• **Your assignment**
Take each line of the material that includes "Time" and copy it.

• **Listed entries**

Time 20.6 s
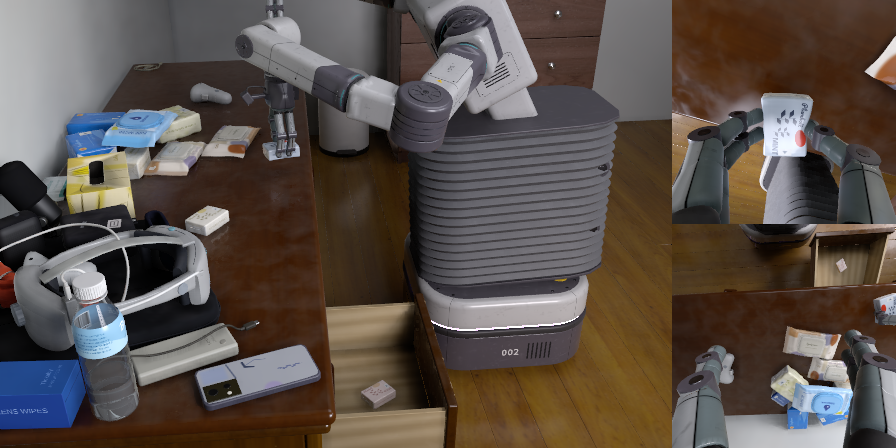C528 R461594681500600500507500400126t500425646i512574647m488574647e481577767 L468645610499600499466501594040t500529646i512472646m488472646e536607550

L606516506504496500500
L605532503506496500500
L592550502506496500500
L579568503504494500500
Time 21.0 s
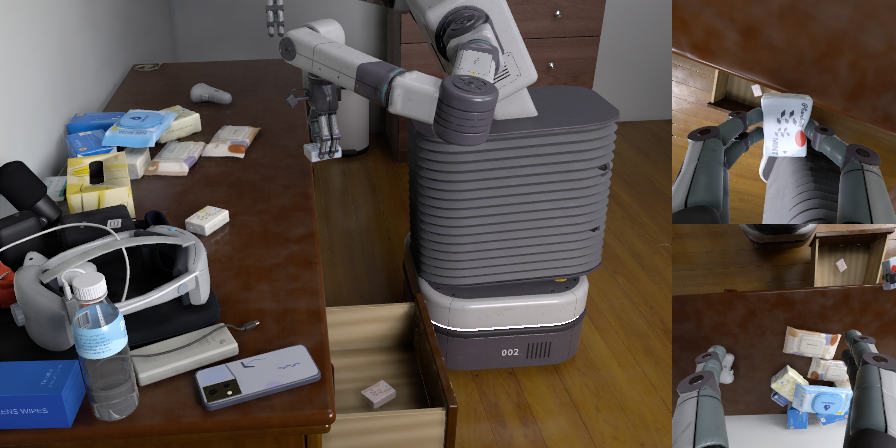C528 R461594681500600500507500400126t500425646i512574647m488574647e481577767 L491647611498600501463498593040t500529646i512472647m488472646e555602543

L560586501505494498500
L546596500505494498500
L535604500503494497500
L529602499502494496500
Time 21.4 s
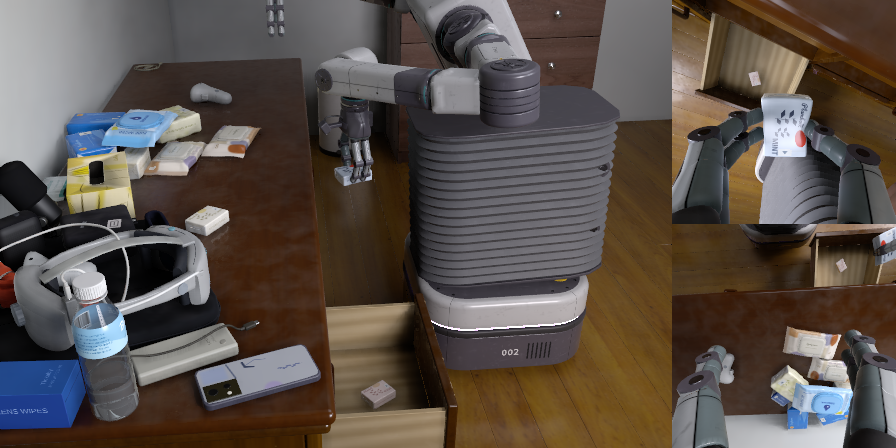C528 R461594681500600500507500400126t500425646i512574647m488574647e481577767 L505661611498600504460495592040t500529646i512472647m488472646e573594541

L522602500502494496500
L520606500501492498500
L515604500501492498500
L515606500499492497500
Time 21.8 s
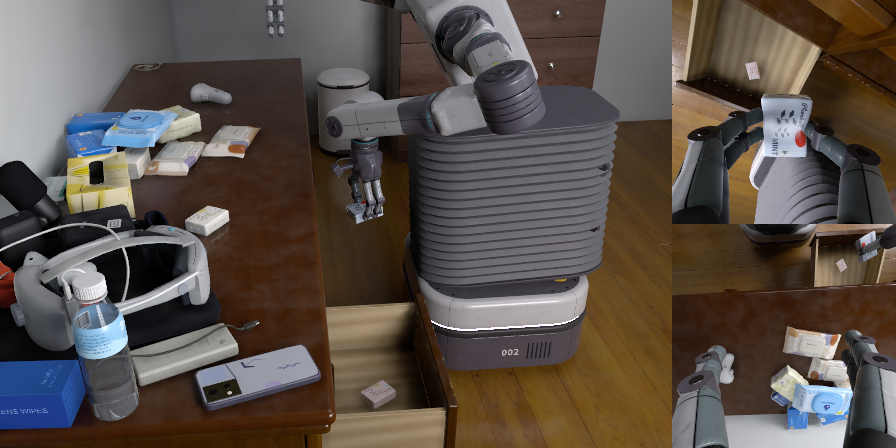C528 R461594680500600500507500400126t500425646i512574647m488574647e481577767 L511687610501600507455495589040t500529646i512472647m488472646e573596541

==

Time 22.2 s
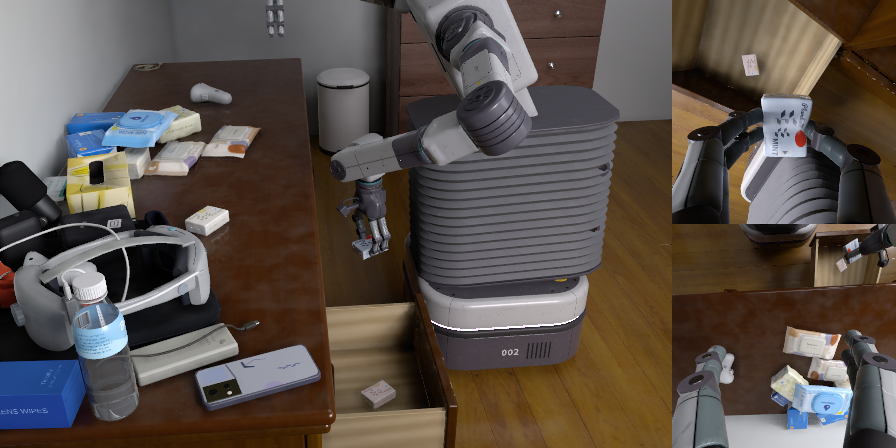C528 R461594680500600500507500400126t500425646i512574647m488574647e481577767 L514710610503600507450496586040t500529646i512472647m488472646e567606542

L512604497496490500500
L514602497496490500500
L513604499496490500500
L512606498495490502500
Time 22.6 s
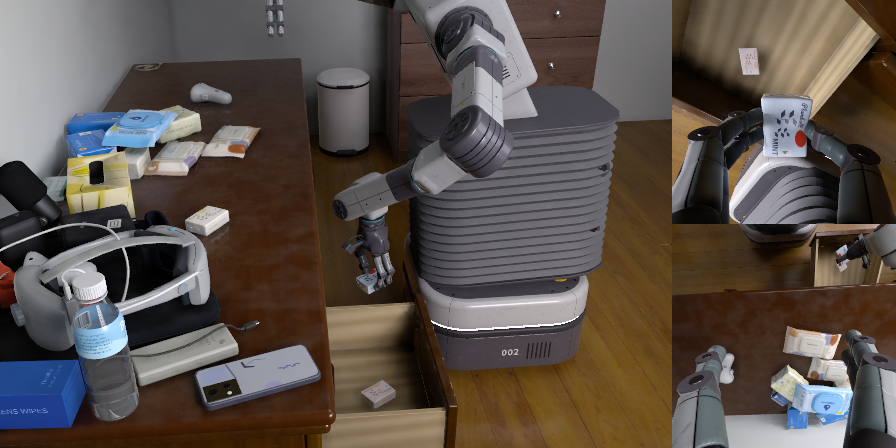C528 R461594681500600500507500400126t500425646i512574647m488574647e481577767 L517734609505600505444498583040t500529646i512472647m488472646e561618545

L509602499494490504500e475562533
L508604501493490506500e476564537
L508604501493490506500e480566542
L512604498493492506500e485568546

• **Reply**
Time 20.6 s
Time 21.0 s
Time 21.4 s
Time 21.8 s
Time 22.2 s
Time 22.6 s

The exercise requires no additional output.